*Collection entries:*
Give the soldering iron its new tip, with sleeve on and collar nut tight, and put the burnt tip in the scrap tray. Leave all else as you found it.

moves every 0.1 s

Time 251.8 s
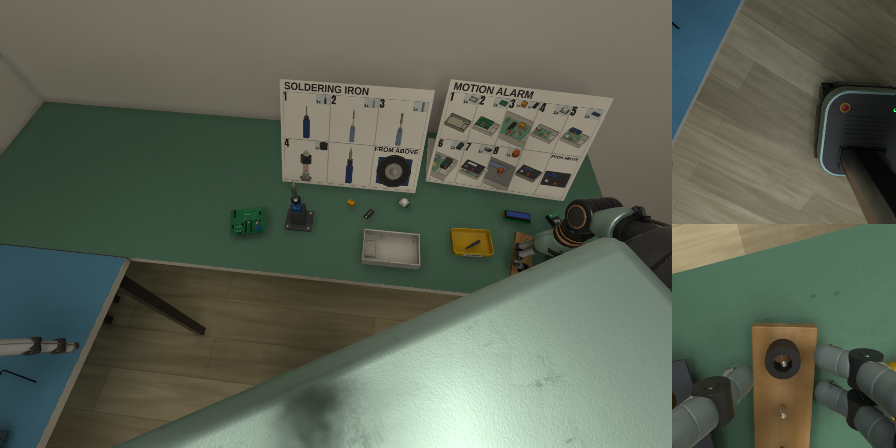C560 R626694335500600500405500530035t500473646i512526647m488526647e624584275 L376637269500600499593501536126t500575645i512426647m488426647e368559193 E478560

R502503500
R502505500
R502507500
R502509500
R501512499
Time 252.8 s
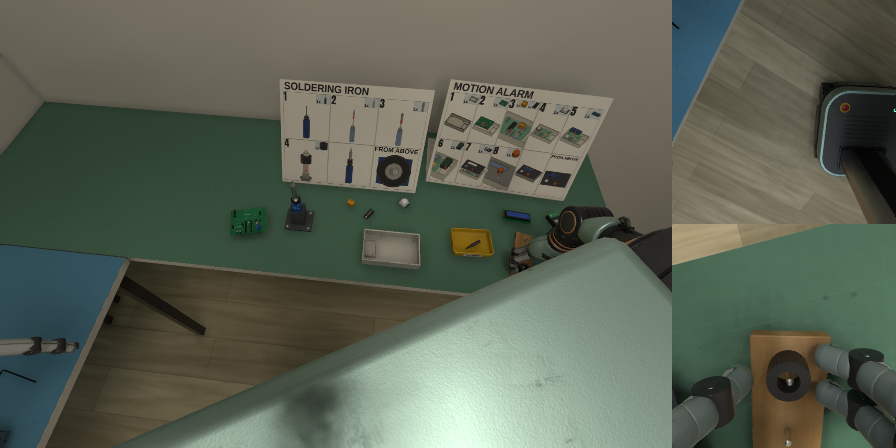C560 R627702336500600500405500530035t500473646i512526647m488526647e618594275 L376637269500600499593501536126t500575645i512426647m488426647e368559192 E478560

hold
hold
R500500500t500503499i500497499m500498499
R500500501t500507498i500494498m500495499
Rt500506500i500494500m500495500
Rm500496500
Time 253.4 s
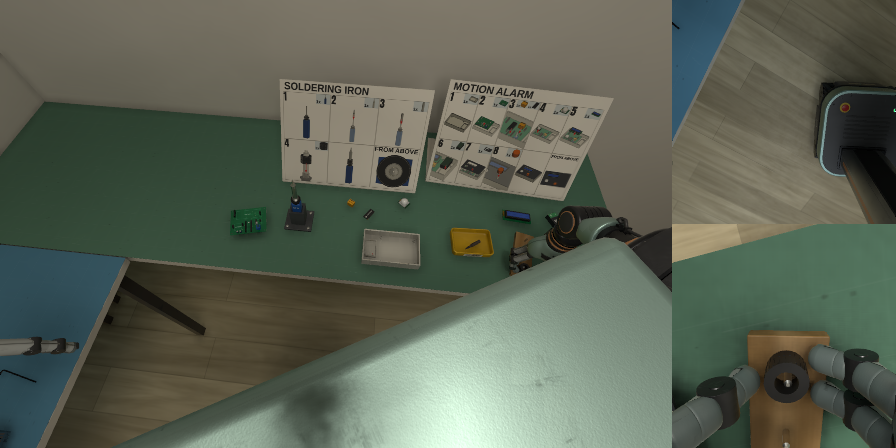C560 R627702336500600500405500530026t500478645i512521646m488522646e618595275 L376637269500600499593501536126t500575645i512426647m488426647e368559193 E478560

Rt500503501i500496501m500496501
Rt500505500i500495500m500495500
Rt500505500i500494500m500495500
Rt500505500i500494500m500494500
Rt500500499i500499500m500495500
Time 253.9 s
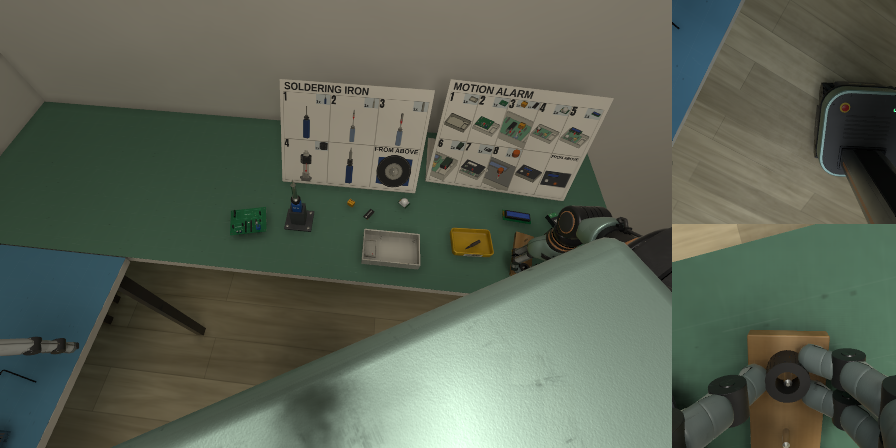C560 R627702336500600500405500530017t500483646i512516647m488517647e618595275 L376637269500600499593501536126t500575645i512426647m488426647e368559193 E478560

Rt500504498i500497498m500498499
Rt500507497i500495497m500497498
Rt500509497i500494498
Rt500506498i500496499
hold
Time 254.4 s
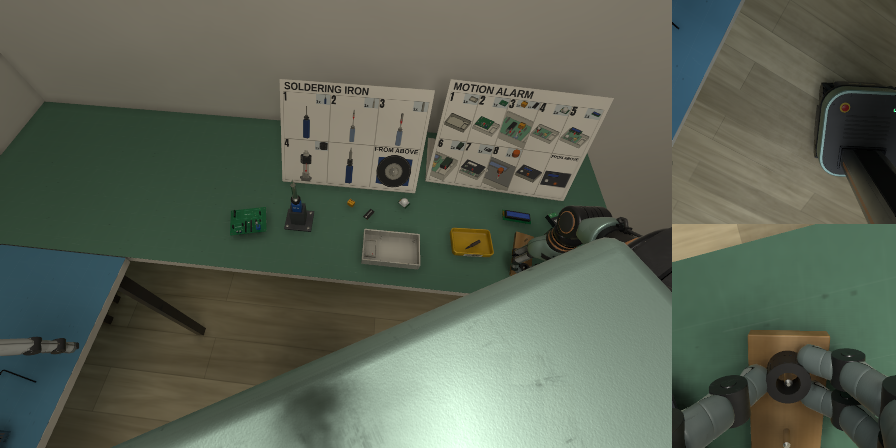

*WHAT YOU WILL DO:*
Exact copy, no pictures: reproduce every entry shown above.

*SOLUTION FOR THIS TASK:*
Give the soldering iron its new tip, with sleeve on and collar nut tight, and put the burnt tip in the scrap tray. Leave all else as you found it.

moves every 0.1 s

Time 251.8 s
C560 R626694335500600500405500530035t500473646i512526647m488526647e624584275 L376637269500600499593501536126t500575645i512426647m488426647e368559193 E478560

R502503500
R502505500
R502507500
R502509500
R501512499
Time 252.8 s
C560 R627702336500600500405500530035t500473646i512526647m488526647e618594275 L376637269500600499593501536126t500575645i512426647m488426647e368559192 E478560

hold
hold
R500500500t500503499i500497499m500498499
R500500501t500507498i500494498m500495499
Rt500506500i500494500m500495500
Rm500496500
Time 253.4 s
C560 R627702336500600500405500530026t500478645i512521646m488522646e618595275 L376637269500600499593501536126t500575645i512426647m488426647e368559193 E478560

Rt500503501i500496501m500496501
Rt500505500i500495500m500495500
Rt500505500i500494500m500495500
Rt500505500i500494500m500494500
Rt500500499i500499500m500495500
Time 253.9 s
C560 R627702336500600500405500530017t500483646i512516647m488517647e618595275 L376637269500600499593501536126t500575645i512426647m488426647e368559193 E478560

Rt500504498i500497498m500498499
Rt500507497i500495497m500497498
Rt500509497i500494498
Rt500506498i500496499
hold
Time 254.4 s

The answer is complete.